Eye-movement studies by researchers M.A. Adams and M. Bruck in 1995 showed that efficient (objective) readers move steadily forward while inefficient (subjective) readers frequently regress and reread to correct their wrong-word guesses.

The MWIA is a simple test (see below) which measures the degree to which a person is a "subjective" reader. It was developed in North Carolina by former teacher and school administrator, Edward Miller, in the early 1990s. Reading experts including Charles M. Richardson and Samuel Blumenfeld, and licensed school psychologist Steven Kossor say it can help parents and teachers identify children schooled in Whole Language.

The MWIA consists of two lists of words, the first of which is drawn from the 220 most popular "sight words" that children are given in early basal readers and books such as Dr. Seuss's The Cat In The Hat. These 220 high-frequency words were alleged by researchers in the 1920s to comprise half of all English words appearing in print.

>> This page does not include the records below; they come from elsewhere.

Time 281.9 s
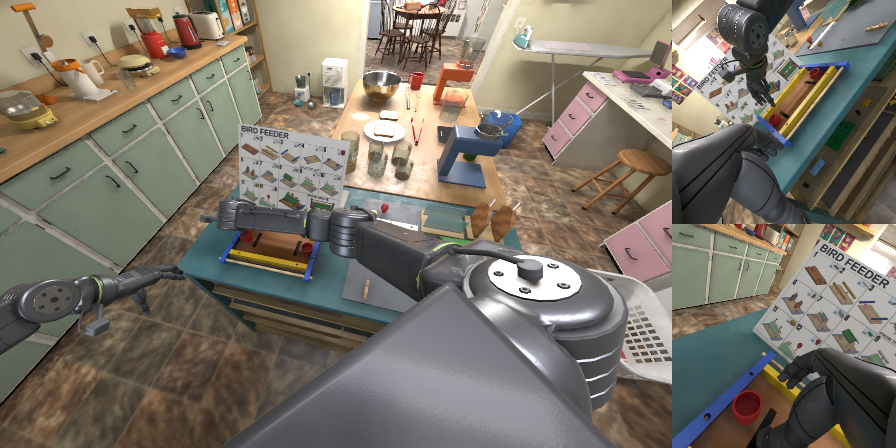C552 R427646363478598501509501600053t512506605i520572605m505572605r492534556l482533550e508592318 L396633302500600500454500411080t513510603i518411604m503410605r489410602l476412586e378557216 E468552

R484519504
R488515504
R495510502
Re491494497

The second list is drawn from Why Johnny Can't Read by Rudolph Flesch, and consists of phonetically-regular words at first-grade level. The difference is that the words in the first list, although including more than two dozen irregular or multi-syllable words, will be familiar to Whole Language readers but words in the second list may not. A whole-word reader not only slows down when reading the second list, but also makes more errors.

A phonetic (objective) reader can read both lists equally well, and may even read the second list faster because the words are easier. As Steve Kossor noted in his Education Newsletter (Vol. 3, No. 8), "a child who 'reads' list number one well but struggles with list number two may be demonstrating how well he has learned to create the illusion of reading by memorizing a few familiar words, while actually remaining functionally illiterate."

"Whole-Language and other unsound schemes have taken a treasonous toll on our national intellect," asserts Charles Richardson, a 32-year veteran educator and researcher. Richardson has amassed MWIA data on nearly 200 persons, and says that MWIA research in both New York and North Carolina shows African-American children consistently read list #2 slower and have higher error counts than other ethnic groups. Although no one knows why, this indicates a greater need for phonics reading instruction, a remedy, he notes, that is both proven and readily available.